Si bien las tareas de búsqueda dentro de la cava se realizaron en simultáneo con rastrillajes en la zona, el hecho de que Mapu, el perro entrenado para reconocimiento y búsquedas, hubiera marcado la zona de la cava fue un dato muy significativo para los investigadores. Sobre todo, cuando Claudia, la mamá del pequeño aseguró que el niño no había estado en ese lugar en fecha reciente.

El alambre roto 

Mientras tanto, ayer continuaban efectivizándose peritajes y medidas probatorias para determinar cómo llegó Lihuén al foso. La mamá del chiquito había asegurado el miércoles a la tarde que el portón que cierra el cerco perimetral de la vivienda estaba cerrado y que era demasiado pesado como para que el niño pudiera abrirlo, además, había indicado que el alambrado que rodea a la vivienda estaba en buen estado y que no había lugar por donde su hijo pudiera haber salido de la propiedad.

Sin embargo, el mismo miércoles se detectó que había una zona, en uno de los laterales de la vivienda, donde el alambre olímpico estaba dañado y dejaba un pequeño espacio sin cobertura.

El diámetro de la falla en el cercado era suficiente como para que el pequeño cuerpo de Lihuén pudiera pasar. Esa área, desemboca, con apenas algunos metros de por medio, en la cava donde fue encontrado el niño.
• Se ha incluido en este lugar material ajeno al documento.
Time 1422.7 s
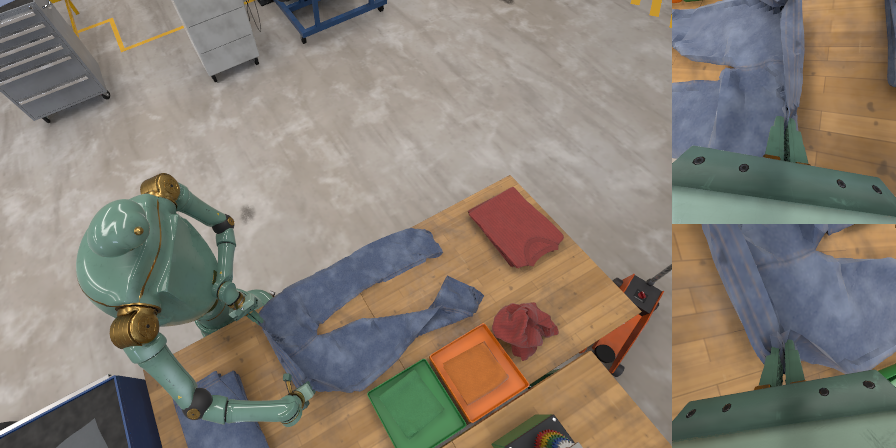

Eso lo convirtió en otro dato clave, que los investigadores tienen en cuenta para el esclarecimiento del amargo suceso.

Dolor y ninguna respuesta

El cuerpo de Lihuén fue encontrado pasadas las 8 de la mañana de ayer, y posteriormente el comisario Sergio Vergara fue el encargado de informarle a Claudia Pérez, la mamá de Lihuén, el peor de los desenlaces luego de la larga espera.

La noticia fue un duro impacto, no solo para la mujer, sino para el resto de los familiares que durante tantas horas abrigaron la esperanza de que el pequeño Lihuén apareciera con vida y todo no hubiera sido más que un susto. La realidad fue un cachetazo para todos ellos, que buscaban consolarse, visiblemente acongojados, abrazándose y dándose palabras de aliento en los distintos espacios de la propiedad, lindante a lo que fue la trampa mortal para el niño.

Pasadas las 10.30 de la mañana, la guardia periodística que se había dispuesto en el lugar, dado el interés que la noticia causó en la comunidad local, en Rincón y en la capital provincial, distante a unos 20 kilómetros del lugar, comenzó a diluirse.

En forma paralela arribaban otros familiares y allegados, tanto a pie como en vehículos, para dar consuelo y quizás intentar armar una respuesta para el sinsentido de esta muerte que causó un gran impacto en la opinión pública, que se interesó por el tema, como siempre sucede con temas vinculados a los niños, máxime en situaciones trágicas como esta.

Inicio y desenlace

Claudia Pérez, la mamá del niño, denunció su desaparición el miércoles a la tarde y la policía santafesina inició una búsqueda que se prolongó por 19 horas. Durante todo ese tiempo, un aluvión solidario hizo que la foto de Lihuén se replicara en los muros de las redes sociales de los santafesinos, cuando la desaparición del pequeño tenía entre las hipótesis un posible rapto.

Entre las primeras medidas que dispuso la policía al iniciar el operativo de búsqueda, fue armar un radio de casi dos mil metros de búsqueda. Además, trabajó personal de la sección canes, que llevó a Mapu, un perro cruza labrador que enseguida marcó un lugar muy cerca de la cava, como una zona donde había estado el pequeño.

Así, se inició una búsqueda, pero las malas condiciones del tiempo, más el corte de luz, hicieron que se suspenda el operativo, para retomarlo ayer temprano con las primeras luces del día.